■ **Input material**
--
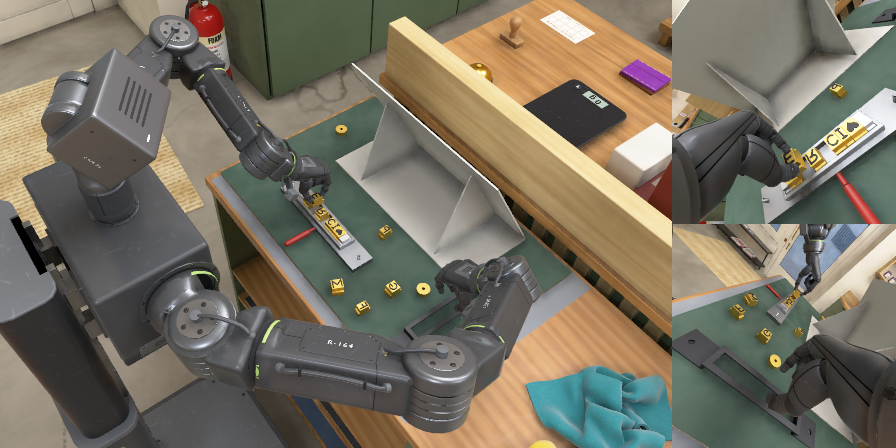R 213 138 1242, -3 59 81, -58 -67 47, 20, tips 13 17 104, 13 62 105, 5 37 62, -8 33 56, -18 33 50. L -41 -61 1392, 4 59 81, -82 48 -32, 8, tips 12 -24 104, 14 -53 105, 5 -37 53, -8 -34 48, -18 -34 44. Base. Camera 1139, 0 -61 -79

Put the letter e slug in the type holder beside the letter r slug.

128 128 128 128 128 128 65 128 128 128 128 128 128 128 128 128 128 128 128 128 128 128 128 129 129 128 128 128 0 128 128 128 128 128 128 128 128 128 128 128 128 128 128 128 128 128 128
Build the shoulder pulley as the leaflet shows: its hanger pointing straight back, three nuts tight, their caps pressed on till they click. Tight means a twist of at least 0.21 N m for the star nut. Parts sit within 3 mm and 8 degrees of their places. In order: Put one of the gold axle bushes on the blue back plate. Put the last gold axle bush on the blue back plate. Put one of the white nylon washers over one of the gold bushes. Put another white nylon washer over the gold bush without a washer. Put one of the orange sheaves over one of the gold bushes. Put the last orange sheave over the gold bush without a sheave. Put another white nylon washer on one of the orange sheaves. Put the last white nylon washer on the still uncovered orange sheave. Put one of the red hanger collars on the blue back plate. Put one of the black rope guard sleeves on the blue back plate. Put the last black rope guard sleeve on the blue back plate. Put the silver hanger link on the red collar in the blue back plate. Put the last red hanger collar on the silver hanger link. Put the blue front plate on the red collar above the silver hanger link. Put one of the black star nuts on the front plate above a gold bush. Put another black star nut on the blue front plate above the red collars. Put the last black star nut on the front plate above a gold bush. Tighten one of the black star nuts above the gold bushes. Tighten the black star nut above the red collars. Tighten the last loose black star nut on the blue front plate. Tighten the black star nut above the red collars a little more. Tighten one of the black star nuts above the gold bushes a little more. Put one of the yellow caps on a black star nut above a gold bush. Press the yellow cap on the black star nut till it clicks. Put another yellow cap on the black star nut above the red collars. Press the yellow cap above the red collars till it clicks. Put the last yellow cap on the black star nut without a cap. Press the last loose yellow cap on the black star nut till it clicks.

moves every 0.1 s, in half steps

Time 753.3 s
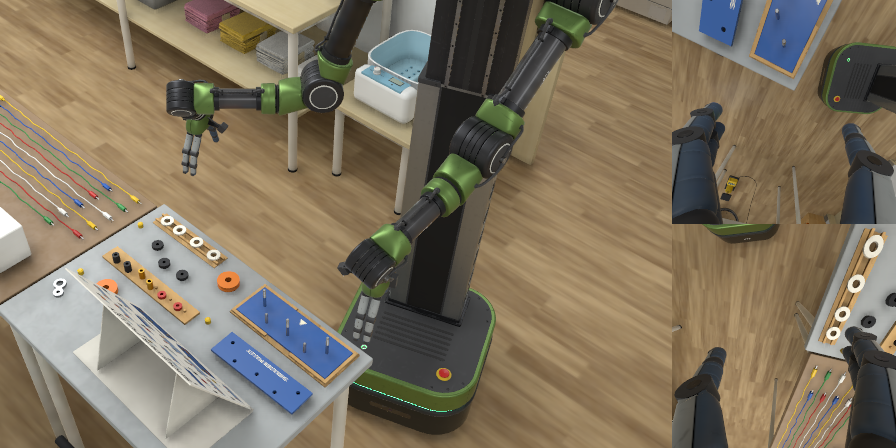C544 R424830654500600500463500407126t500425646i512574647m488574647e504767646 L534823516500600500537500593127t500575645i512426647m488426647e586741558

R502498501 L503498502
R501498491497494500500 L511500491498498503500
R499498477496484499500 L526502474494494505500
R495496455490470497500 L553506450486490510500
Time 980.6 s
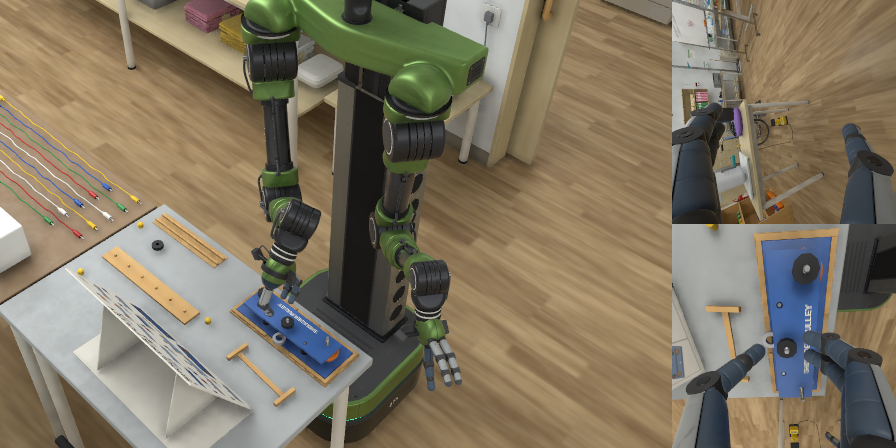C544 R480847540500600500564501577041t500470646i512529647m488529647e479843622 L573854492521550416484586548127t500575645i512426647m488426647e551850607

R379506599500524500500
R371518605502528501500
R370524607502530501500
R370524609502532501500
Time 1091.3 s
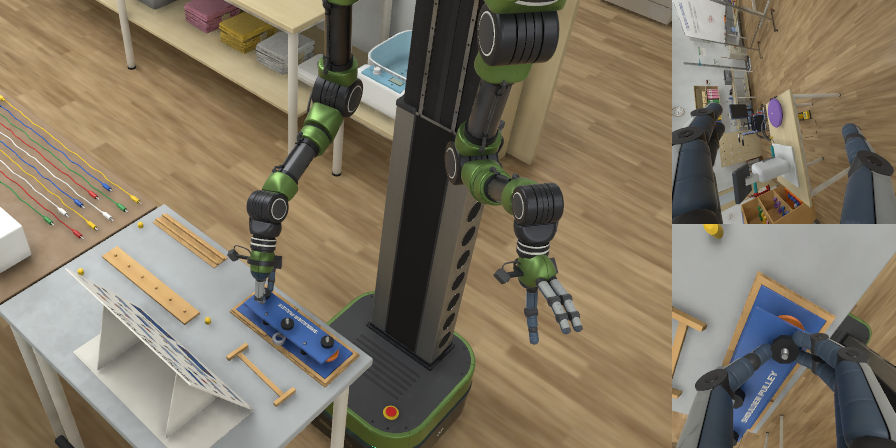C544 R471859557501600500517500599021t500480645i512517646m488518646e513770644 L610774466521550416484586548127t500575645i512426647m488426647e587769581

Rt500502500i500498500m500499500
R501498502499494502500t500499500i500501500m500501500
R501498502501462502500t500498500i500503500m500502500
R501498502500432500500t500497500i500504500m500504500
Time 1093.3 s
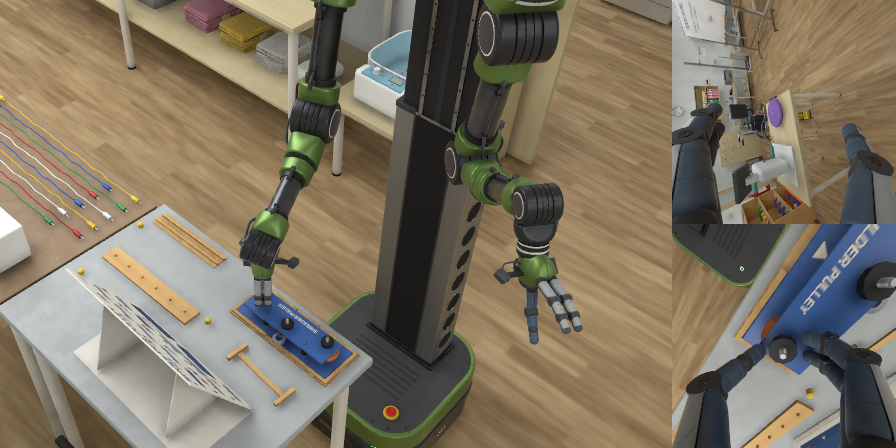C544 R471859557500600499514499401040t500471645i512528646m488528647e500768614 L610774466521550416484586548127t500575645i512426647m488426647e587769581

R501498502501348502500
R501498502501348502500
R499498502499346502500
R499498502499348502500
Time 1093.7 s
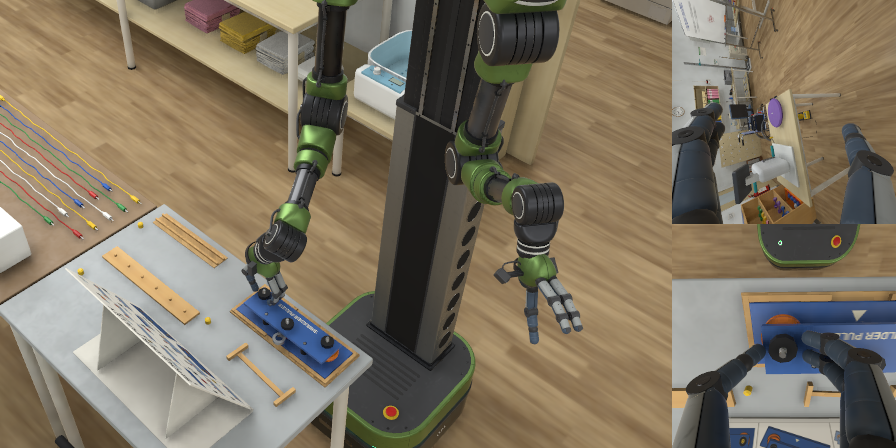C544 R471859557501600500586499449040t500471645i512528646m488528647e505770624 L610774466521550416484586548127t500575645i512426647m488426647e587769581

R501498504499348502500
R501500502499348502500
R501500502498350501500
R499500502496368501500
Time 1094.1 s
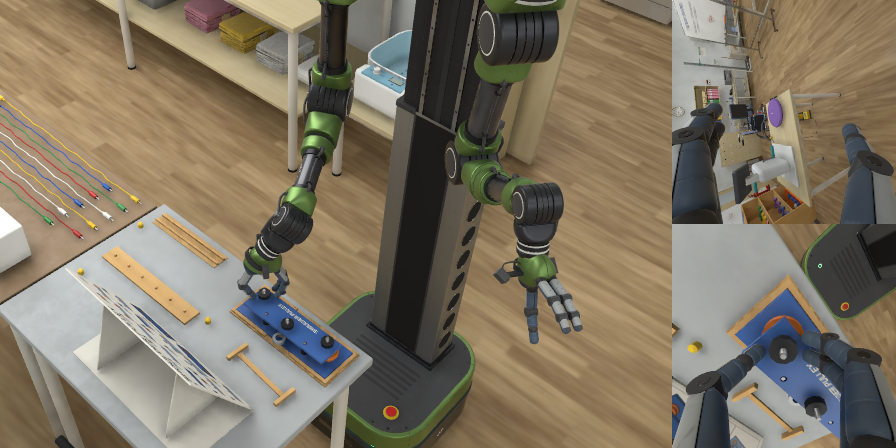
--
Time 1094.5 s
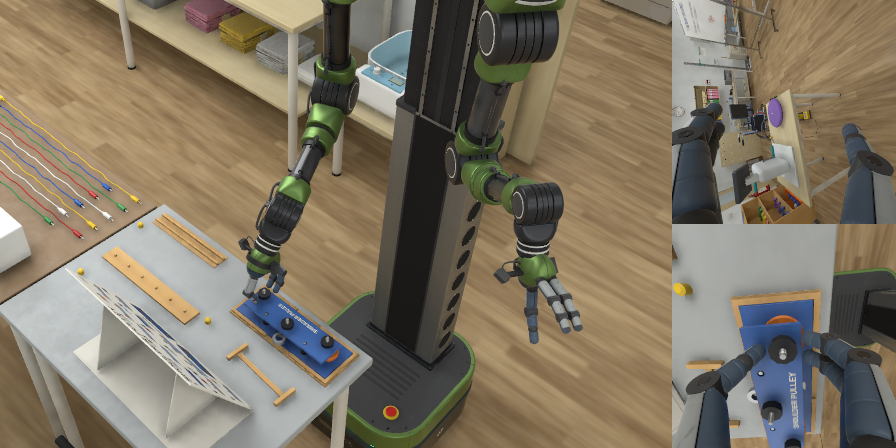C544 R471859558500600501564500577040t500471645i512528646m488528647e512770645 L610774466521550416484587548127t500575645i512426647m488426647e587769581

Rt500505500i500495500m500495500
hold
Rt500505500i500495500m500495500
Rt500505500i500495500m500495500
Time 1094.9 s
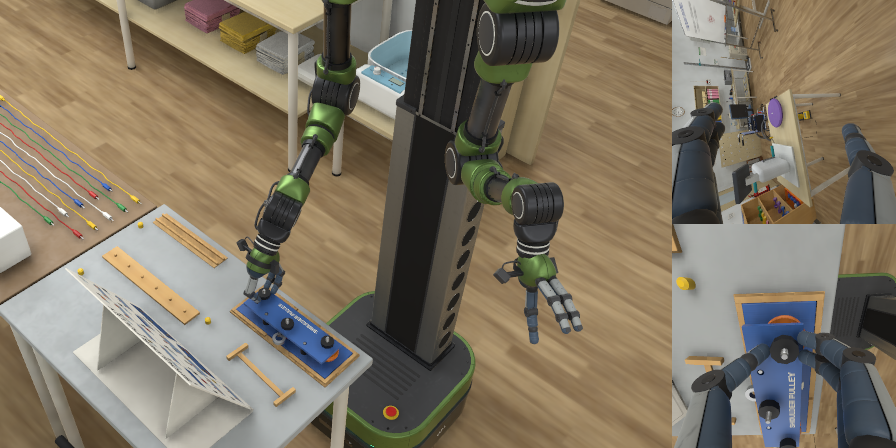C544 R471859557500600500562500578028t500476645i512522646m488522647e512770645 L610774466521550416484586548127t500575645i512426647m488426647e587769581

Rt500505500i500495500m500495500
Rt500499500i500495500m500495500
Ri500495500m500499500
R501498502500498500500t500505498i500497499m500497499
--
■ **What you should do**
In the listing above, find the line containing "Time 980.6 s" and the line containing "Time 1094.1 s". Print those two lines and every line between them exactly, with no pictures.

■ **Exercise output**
Time 980.6 s
C544 R480847540500600500564501577041t500470646i512529647m488529647e479843622 L573854492521550416484586548127t500575645i512426647m488426647e551850607

R379506599500524500500
R371518605502528501500
R370524607502530501500
R370524609502532501500
Time 1091.3 s
C544 R471859557501600500517500599021t500480645i512517646m488518646e513770644 L610774466521550416484586548127t500575645i512426647m488426647e587769581

Rt500502500i500498500m500499500
R501498502499494502500t500499500i500501500m500501500
R501498502501462502500t500498500i500503500m500502500
R501498502500432500500t500497500i500504500m500504500
Time 1093.3 s
C544 R471859557500600499514499401040t500471645i512528646m488528647e500768614 L610774466521550416484586548127t500575645i512426647m488426647e587769581

R501498502501348502500
R501498502501348502500
R499498502499346502500
R499498502499348502500
Time 1093.7 s
C544 R471859557501600500586499449040t500471645i512528646m488528647e505770624 L610774466521550416484586548127t500575645i512426647m488426647e587769581

R501498504499348502500
R501500502499348502500
R501500502498350501500
R499500502496368501500
Time 1094.1 s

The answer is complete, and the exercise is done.